Needs["NDSolve`FEM`"];

Y = 1000;
\[Nu] = 1/3;

Reg1 = Annulus[{0, 0}, {14, 25}];

mesh = ToElementMesh[Reg1, "MaxCellMeasure" -> 1];
(*hld={\[Sigma]x[x,y]\[Equal]Y/(1-\[Nu]^2) (D[u[x,y],x]+\[Nu] \
u[x,y]/x),\[Sigma]y[x,y]\[Equal]Y/(1-\[Nu]^2) (u[x,y]/x+\[Nu] \
D[u[x,y],x])};*)

planeStress = {Inactive[
       Div][{{0, -((Y \[Nu])/(1 - \[Nu]^2))}, {-((Y (1 - \[Nu]))/(2 \
(1 - \[Nu]^2))), 0}}.Inactive[Grad][v[x, y], {x, y}], {x, y}] + 
     Inactive[
       Div][{{-(Y/(1 - \[Nu]^2)), 
         0}, {0, -((Y (1 - \[Nu]))/(2 (1 - \[Nu]^2)))}}.Inactive[
         Grad][u[x, y], {x, y}], {x, y}], 
    Inactive[
       Div][{{0, -((Y (1 - \[Nu]))/(2 (1 - \[Nu]^2)))}, {-((Y \
\[Nu])/(1 - \[Nu]^2)), 0}}.Inactive[Grad][u[x, y], {x, y}], {x, y}] + 
     Inactive[
       Div][{{-((Y (1 - \[Nu]))/(2 (1 - \[Nu]^2))), 
         0}, {0, -(Y/(1 - \[Nu]^2))}}.Inactive[Grad][
        v[x, y], {x, y}], {x, y}]} /. {Y -> 3416, \[Nu] -> 33/100};
{uif, vif} = 
  NDSolveValue[{planeStress == {0, 
      NeumannValue[-30, y >= 24.5]}, {DirichletCondition[u[x, y] == 0,
       y < -24.5], DirichletCondition[v[x, y] == 0, y < -24.5]}}, {u, 
    v}, {x, y} \[Element] mesh];
dmesh = ElementMeshDeformation[mesh, {uif, vif}, "ScalingFactor" -> 1];
dmesh["Wireframe"]

enter image description here

Next we write a little helper function to compute the von Mises stress:

ClearAll[VonMisesStress]
VonMisesStress[{ufun_InterpolatingFunction, 
   vfun_InterpolatingFunction}, fac_] := Block[
  {dd, df, mesh, coords, dv, ux, uy, vx, vy, ex, ey, gxy, sxx, syy, 
   sxy},
  dd = Outer[(D[#1[x, y], #2]) &, {ufun, vfun}, {x, y}];
  df = Table[Function[{x, y}, Evaluate[dd[[i, j]]]], {i, 2}, {j, 2}];
  (* the coordinates from the ElementMesh *)

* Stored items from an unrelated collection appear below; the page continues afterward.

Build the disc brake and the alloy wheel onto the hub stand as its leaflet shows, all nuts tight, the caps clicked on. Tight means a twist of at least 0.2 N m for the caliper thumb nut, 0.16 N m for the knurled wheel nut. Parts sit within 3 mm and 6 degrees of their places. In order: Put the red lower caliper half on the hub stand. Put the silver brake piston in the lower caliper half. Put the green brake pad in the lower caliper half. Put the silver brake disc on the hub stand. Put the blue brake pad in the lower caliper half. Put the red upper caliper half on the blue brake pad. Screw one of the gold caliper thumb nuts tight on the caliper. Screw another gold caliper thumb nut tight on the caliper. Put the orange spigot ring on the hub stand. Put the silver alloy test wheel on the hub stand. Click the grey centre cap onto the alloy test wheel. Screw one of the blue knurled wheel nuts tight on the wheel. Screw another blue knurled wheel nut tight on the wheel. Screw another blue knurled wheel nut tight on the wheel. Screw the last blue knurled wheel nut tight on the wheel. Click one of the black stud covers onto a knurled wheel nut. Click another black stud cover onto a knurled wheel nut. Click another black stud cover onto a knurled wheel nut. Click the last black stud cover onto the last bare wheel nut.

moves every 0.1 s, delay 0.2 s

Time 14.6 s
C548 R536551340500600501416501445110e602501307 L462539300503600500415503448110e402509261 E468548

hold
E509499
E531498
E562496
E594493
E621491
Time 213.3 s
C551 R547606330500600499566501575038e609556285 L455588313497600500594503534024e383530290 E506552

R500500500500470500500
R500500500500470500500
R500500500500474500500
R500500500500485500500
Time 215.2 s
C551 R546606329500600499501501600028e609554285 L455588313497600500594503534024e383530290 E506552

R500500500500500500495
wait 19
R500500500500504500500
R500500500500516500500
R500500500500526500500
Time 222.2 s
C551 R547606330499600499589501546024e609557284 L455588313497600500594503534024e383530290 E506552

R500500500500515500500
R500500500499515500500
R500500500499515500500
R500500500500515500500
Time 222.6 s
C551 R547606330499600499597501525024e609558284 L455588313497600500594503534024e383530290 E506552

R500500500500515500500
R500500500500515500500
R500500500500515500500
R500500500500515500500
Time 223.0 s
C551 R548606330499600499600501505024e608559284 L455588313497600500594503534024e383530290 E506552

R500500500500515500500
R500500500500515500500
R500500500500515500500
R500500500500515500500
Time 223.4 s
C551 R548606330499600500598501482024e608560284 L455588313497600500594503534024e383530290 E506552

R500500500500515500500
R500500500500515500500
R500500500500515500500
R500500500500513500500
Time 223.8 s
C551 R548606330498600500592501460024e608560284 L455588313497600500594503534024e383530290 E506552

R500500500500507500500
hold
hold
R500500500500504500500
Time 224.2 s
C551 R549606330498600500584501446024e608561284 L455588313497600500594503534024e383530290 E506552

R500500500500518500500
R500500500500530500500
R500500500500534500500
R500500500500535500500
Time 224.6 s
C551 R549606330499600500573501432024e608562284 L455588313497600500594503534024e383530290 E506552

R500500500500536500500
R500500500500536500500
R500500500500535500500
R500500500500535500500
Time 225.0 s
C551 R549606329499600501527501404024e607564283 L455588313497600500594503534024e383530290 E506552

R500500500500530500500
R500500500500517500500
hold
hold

  mesh = ufun["Coordinates"][[1]];
  coords = mesh["Coordinates"];
  dv = Table[df[[i, j]] @@@ coords, {i, 2}, {j, 2}];

  ux = dv[[1, 1]];
  uy = dv[[1, 2]];
  vx = dv[[2, 1]];
  vy = dv[[2, 2]];

  ex = ux;
  ey = vy;
  gxy = (uy + vx);

  sxx = fac[[1, 1]]*ex + fac[[1, 2]]*ey;
  syy = fac[[2, 1]]*ex + fac[[2, 2]]*ey;
  sxy = fac[[3, 3]]*gxy;
  (*ElementMeshInterpolation[{mesh},#]&/@{sxx,syy,sxy}*)
  ElementMeshInterpolation[{mesh}, Sqrt[( sxy^2 + syy ^2 + sxx^2 )]]
  ]

fac = Y/(1 - \[Nu]^2)*{{1, \[Nu], 0}, {\[Nu], 1, 0}, {0, 0, (1 - \[Nu])/2}};
vonMisesStress = VonMisesStress[{uif, vif}, fac];

The factor fac changes depending on weather you are looking at plane stress or plain strain. If I recall correctly this one is for plane stress (but check! See in the comments below. According to Wiki this is to be used Sqrt[sxx^2 - sxx*syy + syy^2 + 3*sxy^2])

Edit

If you want interpolating functions for sxx, syy and sxy un-comment the part in the VonMisesStress function and comment the next line out.

End Edit

We can then visualize the stress in the anulus:

ElementMeshContourPlot[ vonMisesStress["ValuesOnGrid"], 
 ElementMeshDeformation[uif["ElementMesh"], {uif, vif} ], 
 AspectRatio -> Automatic]

enter image description here

If you do go through the trouble verifying this I'd appreciate if you could send me a small note. One other thing that may be interesting is to use the approach you used and compare that to this approach.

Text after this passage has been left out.